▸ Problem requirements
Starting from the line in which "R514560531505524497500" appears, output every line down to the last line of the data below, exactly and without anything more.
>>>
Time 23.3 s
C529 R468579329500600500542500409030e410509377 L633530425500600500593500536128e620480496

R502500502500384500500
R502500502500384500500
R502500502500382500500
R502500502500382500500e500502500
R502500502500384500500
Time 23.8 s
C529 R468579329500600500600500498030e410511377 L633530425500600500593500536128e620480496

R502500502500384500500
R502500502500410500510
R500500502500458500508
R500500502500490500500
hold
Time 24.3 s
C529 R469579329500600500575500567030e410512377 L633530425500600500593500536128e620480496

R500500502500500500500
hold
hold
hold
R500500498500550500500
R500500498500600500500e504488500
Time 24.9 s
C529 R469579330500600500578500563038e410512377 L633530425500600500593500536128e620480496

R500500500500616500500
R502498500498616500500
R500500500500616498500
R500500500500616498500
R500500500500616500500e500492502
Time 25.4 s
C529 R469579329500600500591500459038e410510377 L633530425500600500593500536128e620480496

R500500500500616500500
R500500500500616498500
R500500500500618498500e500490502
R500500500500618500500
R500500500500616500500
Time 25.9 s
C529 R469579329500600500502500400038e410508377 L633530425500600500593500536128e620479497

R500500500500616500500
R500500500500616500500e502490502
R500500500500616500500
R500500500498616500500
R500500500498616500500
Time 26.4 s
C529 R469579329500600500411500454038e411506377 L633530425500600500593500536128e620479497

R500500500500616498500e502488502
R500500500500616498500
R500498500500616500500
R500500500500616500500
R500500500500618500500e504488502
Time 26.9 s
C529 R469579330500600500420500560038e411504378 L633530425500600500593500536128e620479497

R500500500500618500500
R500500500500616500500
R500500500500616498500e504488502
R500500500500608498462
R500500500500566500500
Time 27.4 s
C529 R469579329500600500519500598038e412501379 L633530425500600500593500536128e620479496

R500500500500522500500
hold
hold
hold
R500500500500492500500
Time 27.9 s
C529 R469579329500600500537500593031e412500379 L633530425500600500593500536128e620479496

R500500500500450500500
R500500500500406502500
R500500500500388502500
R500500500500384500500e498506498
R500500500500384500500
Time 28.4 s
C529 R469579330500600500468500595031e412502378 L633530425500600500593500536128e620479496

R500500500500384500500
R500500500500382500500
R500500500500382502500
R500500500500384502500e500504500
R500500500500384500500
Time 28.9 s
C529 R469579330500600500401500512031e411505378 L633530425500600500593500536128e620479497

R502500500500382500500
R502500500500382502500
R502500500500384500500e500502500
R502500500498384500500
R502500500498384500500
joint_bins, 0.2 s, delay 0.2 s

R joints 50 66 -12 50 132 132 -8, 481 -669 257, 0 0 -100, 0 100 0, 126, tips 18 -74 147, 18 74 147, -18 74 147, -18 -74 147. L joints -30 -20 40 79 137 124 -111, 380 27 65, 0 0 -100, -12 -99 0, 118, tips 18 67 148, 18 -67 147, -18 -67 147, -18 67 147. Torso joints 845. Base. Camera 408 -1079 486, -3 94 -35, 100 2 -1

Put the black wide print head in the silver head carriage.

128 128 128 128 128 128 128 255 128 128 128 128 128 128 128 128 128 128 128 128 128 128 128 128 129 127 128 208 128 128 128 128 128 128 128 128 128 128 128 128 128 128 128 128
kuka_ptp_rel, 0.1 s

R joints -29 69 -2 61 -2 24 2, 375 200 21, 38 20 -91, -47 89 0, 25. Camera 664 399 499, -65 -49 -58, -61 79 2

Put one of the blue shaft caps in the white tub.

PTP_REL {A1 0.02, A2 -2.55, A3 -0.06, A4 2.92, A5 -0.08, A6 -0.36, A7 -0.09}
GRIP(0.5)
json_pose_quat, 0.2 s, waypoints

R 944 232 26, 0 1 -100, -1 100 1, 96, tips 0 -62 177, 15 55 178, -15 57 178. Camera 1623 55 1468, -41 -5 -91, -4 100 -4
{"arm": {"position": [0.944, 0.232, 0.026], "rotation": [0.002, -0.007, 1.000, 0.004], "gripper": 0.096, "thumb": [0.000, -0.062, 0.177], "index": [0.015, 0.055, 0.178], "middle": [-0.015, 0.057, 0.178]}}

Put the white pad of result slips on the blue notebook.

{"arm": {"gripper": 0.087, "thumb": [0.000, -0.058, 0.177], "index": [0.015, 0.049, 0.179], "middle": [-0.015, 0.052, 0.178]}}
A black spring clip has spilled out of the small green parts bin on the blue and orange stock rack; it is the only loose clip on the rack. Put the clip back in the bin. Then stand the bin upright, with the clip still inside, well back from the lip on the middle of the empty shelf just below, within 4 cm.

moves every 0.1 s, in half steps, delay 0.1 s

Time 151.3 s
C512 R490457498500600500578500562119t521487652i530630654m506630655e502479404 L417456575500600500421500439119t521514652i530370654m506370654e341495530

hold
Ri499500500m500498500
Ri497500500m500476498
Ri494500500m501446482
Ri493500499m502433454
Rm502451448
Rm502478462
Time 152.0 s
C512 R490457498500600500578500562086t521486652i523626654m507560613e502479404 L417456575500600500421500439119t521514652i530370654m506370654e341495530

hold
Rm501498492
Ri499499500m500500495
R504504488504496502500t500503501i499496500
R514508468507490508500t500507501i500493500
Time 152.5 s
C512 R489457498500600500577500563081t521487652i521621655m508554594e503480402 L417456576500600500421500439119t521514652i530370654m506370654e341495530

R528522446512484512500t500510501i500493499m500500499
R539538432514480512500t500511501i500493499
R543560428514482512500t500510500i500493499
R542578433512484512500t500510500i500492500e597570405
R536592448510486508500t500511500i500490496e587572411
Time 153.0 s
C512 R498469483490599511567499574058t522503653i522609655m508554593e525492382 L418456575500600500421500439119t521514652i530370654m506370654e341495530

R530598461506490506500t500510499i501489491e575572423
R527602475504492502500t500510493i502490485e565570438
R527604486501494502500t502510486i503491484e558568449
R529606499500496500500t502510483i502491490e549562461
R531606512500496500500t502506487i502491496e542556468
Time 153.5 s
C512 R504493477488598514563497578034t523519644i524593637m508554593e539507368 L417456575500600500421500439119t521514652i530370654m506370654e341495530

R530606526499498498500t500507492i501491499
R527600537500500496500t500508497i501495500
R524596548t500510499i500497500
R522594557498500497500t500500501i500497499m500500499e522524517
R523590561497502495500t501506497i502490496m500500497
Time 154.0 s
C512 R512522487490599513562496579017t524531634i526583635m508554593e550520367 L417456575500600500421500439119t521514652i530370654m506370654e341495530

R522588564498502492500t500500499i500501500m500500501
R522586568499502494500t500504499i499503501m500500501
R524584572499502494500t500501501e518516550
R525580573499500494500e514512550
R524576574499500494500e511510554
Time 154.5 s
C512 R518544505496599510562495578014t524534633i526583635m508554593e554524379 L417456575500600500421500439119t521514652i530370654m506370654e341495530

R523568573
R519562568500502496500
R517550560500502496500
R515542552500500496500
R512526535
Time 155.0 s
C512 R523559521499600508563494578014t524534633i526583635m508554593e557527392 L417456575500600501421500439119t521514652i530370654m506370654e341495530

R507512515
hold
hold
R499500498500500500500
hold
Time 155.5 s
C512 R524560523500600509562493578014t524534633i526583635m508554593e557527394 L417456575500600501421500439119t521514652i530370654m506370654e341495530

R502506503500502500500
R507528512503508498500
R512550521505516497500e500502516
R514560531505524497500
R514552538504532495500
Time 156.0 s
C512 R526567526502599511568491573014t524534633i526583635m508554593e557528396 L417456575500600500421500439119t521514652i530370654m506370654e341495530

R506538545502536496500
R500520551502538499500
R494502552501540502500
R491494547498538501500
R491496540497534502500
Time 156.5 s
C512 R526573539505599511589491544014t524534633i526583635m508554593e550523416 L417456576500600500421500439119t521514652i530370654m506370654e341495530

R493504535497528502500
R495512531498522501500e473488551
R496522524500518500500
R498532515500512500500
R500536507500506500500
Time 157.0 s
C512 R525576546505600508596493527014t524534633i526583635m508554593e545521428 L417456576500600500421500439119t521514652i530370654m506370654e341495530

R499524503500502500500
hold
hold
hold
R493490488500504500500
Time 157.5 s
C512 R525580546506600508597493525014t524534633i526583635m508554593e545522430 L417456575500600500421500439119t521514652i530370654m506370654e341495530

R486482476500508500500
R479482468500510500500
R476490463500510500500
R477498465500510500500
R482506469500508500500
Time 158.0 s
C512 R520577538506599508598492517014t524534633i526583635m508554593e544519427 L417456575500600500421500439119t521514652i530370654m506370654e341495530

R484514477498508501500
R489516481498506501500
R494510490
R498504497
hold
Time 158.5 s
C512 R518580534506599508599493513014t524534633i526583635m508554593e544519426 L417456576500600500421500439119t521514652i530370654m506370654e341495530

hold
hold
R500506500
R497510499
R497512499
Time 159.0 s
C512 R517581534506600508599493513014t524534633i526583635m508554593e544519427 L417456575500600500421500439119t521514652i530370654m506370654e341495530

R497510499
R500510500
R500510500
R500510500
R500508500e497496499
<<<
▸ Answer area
R514560531505524497500
R514552538504532495500
Time 156.0 s
C512 R526567526502599511568491573014t524534633i526583635m508554593e557528396 L417456575500600500421500439119t521514652i530370654m506370654e341495530

R506538545502536496500
R500520551502538499500
R494502552501540502500
R491494547498538501500
R491496540497534502500
Time 156.5 s
C512 R526573539505599511589491544014t524534633i526583635m508554593e550523416 L417456576500600500421500439119t521514652i530370654m506370654e341495530

R493504535497528502500
R495512531498522501500e473488551
R496522524500518500500
R498532515500512500500
R500536507500506500500
Time 157.0 s
C512 R525576546505600508596493527014t524534633i526583635m508554593e545521428 L417456576500600500421500439119t521514652i530370654m506370654e341495530

R499524503500502500500
hold
hold
hold
R493490488500504500500
Time 157.5 s
C512 R525580546506600508597493525014t524534633i526583635m508554593e545522430 L417456575500600500421500439119t521514652i530370654m506370654e341495530

R486482476500508500500
R479482468500510500500
R476490463500510500500
R477498465500510500500
R482506469500508500500
Time 158.0 s
C512 R520577538506599508598492517014t524534633i526583635m508554593e544519427 L417456575500600500421500439119t521514652i530370654m506370654e341495530

R484514477498508501500
R489516481498506501500
R494510490
R498504497
hold
Time 158.5 s
C512 R518580534506599508599493513014t524534633i526583635m508554593e544519426 L417456576500600500421500439119t521514652i530370654m506370654e341495530

hold
hold
R500506500
R497510499
R497512499
Time 159.0 s
C512 R517581534506600508599493513014t524534633i526583635m508554593e544519427 L417456575500600500421500439119t521514652i530370654m506370654e341495530

R497510499
R500510500
R500510500
R500510500
R500508500e497496499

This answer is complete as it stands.